SameSite Cookie Attribute
SameSite controls when a cookie is sent with cross-site requests. Strict — never sent cross-site. Lax — sent on top-level navigation only (browser default since Chrome 80). None — always sent, requires Secure.
What SameSite does
Without SameSite, cookies are sent with every request to a domain — including requests initiated by other sites. This enables Cross-Site Request Forgery (CSRF) attacks. SameSite restricts when browsers include cookies in cross-site requests.
The three values
| Value | When cookie is sent | Use case |
|---|---|---|
Strict | Same-site requests only. Never cross-site — even clicking a link from another site. | Session cookies for banking, admin panels. Highest protection. |
Lax | Same-site requests + top-level cross-site navigation (GET only). Not sent on cross-site POST, iframes, AJAX. | Most web apps. Browser default since Chrome 80. |
None | All requests, including cross-site.

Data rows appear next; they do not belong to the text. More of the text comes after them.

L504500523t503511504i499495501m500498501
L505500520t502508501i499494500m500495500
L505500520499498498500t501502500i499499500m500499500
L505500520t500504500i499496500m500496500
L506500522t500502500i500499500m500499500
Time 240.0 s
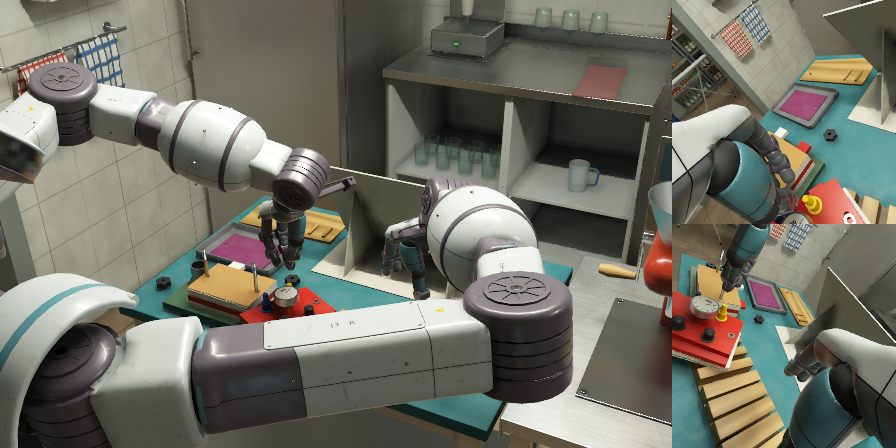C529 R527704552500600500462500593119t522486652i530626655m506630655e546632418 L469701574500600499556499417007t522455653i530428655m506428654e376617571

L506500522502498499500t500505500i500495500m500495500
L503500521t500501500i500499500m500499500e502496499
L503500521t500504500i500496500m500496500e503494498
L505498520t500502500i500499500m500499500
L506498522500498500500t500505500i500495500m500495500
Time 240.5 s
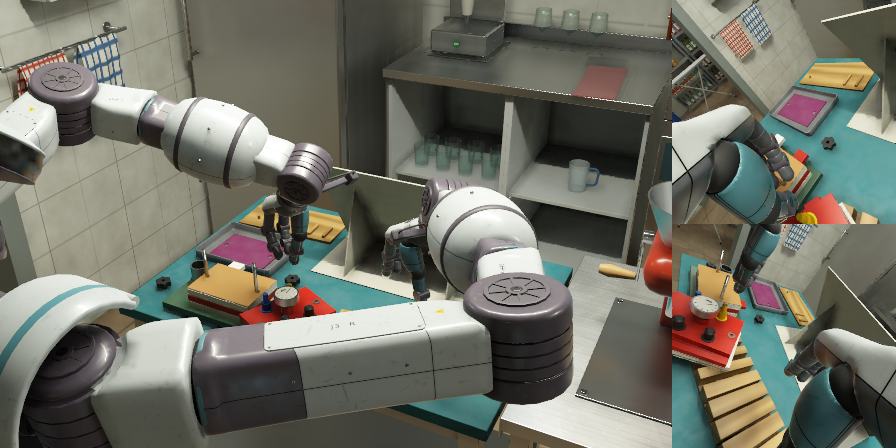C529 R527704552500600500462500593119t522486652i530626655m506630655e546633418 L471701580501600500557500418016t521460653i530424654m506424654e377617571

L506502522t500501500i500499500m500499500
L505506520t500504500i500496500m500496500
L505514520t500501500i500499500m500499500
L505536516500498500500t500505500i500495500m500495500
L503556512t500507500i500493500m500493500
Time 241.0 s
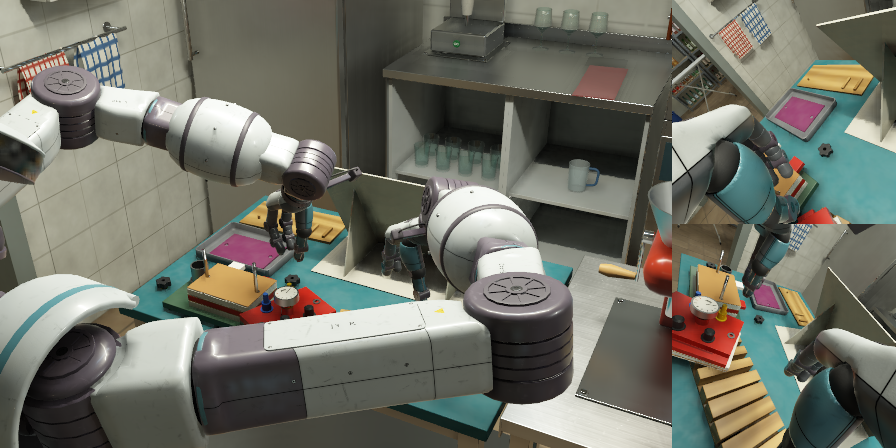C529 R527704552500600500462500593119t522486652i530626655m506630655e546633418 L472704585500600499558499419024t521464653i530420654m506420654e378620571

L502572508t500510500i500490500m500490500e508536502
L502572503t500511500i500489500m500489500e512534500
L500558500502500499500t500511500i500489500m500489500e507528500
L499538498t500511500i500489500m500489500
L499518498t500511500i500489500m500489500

Requires Secure flag. | Third-party cookies, OAuth flows, embedded widgets, cross-site auth. |
SameSite=Lax — what actually gets blocked
Lax blocks the cookie on cross-site:
- POST requests (form submissions from another site)

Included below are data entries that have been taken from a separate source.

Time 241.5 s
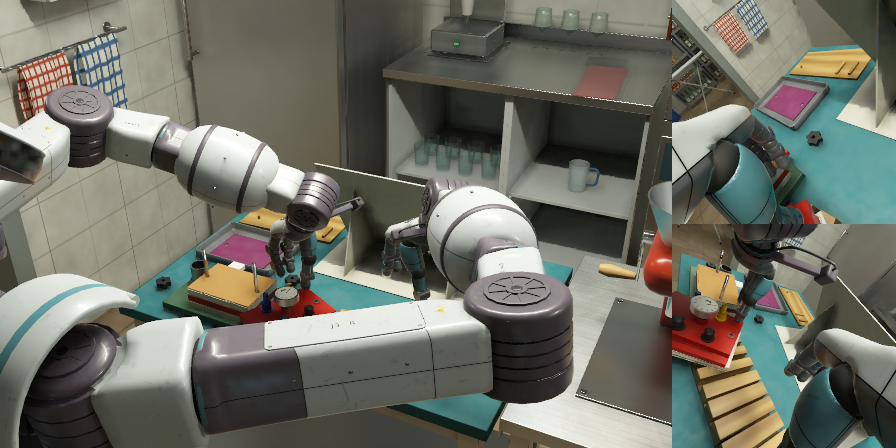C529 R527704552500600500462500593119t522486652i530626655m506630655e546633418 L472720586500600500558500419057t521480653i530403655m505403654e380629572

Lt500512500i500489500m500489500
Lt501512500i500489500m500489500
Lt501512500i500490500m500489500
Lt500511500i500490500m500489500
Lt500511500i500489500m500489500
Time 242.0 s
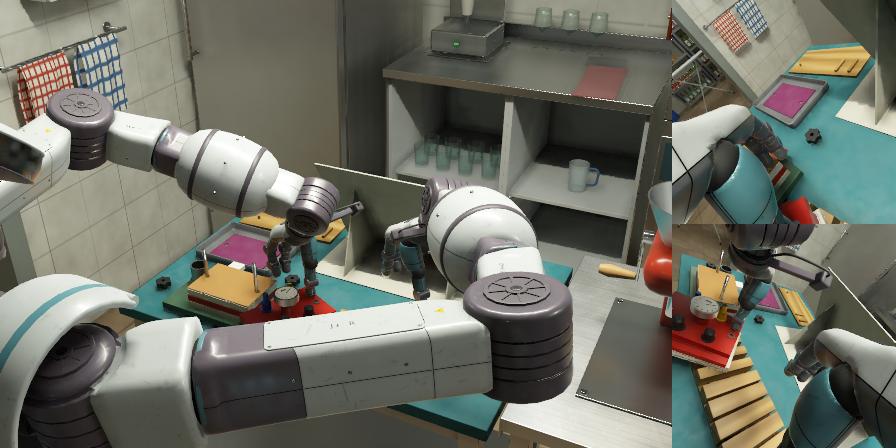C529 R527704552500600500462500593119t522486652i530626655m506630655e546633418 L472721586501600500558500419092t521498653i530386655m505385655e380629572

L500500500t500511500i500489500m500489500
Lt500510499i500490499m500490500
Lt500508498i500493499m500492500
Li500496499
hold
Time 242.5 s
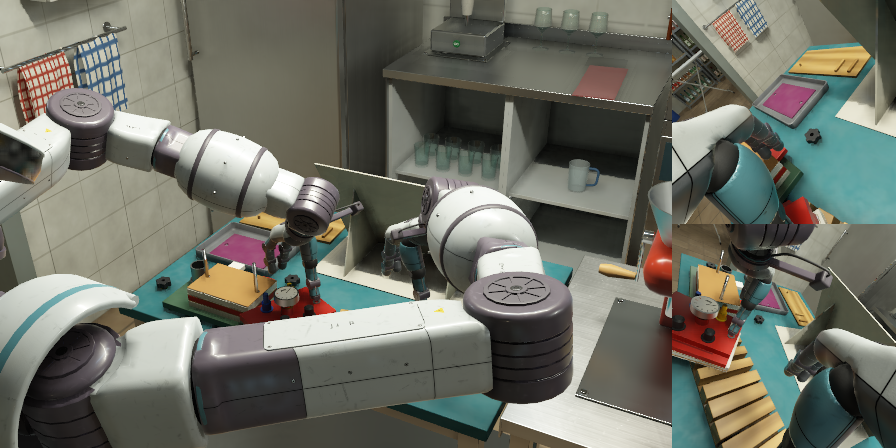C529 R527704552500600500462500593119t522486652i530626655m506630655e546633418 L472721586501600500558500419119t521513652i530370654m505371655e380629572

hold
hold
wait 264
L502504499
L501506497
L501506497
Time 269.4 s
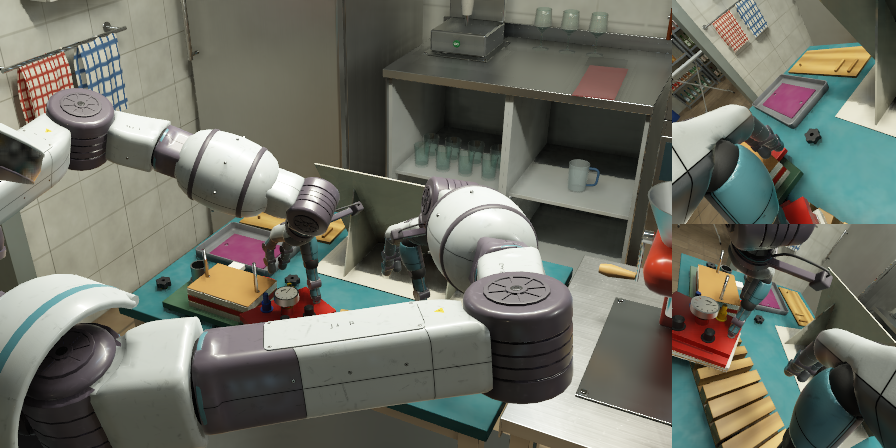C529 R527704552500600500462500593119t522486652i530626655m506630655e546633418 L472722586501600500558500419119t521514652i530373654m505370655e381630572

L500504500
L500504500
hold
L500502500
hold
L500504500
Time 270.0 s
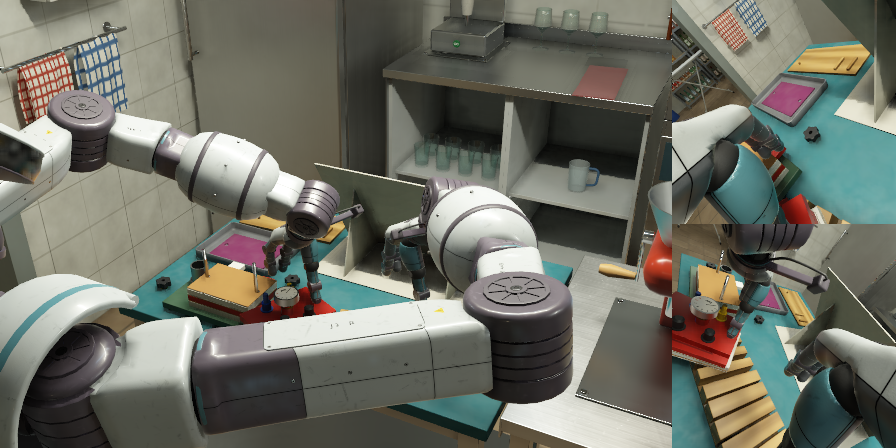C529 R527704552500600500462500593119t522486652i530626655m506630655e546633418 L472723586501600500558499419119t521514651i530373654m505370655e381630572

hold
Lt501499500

- AJAX / fetch requests with credentials
- Iframes loading your site inside another site
- Images, scripts loading your endpoint
Lax allows the cookie on cross-site:
- Clicking a link from another site to your site (top-level GET navigation)
- Typing your URL directly
SameSite=None — requires Secure
Browsers reject SameSite=None without Secure. The cookie must also be sent over HTTPS. Chrome enforces this since version 80.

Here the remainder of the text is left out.